Base of a Cylinder , cone and a hemisphere are equal then their Radius are also equal.

Radius and heights of the Cylinder , cone and a hemisphere are same.

Let the radius of the Cylinder = Radius of cone Radius of hemisphere = r

Height of the cone & Cylinder , h =  radius of the hemisphere =  r

Let the volume of cylinder ,cone and hemisphere be V1, V2 & V3.
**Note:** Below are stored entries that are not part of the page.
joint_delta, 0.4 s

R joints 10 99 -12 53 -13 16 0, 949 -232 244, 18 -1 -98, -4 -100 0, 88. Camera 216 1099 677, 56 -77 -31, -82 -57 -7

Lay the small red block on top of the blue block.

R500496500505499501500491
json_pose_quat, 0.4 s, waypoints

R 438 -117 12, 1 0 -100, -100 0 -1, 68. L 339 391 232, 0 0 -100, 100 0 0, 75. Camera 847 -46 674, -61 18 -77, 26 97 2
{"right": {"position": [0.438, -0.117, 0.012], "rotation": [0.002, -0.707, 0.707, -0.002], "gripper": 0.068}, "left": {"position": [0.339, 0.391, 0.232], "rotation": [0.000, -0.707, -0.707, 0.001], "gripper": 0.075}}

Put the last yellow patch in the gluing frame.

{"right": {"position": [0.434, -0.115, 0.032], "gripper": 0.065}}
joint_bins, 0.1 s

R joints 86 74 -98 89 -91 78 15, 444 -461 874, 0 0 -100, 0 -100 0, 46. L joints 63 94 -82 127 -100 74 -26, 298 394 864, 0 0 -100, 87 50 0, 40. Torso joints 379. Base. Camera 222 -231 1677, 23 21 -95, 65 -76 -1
V1 : V2 : V3 = πr²h : ⅓ πr²h : ⅔ πr³

V1 : V2 : V3 = r²(r) : ⅓ r²(r) : ⅔ r³

V1 : V2 : V3 = r³ : ⅓ r³ : ⅔ r³

V1 : V2 : V3 = 1 : ⅓ : ⅔  

V1 : V2 : V3 =  3 : 1 : 2

Volume of cylinder : Volume of cone : Volume of hemisphere = 3 : 1 : 2

Hence, the ratio of cylinder cone and hemisphere is 3 : 1 : 2.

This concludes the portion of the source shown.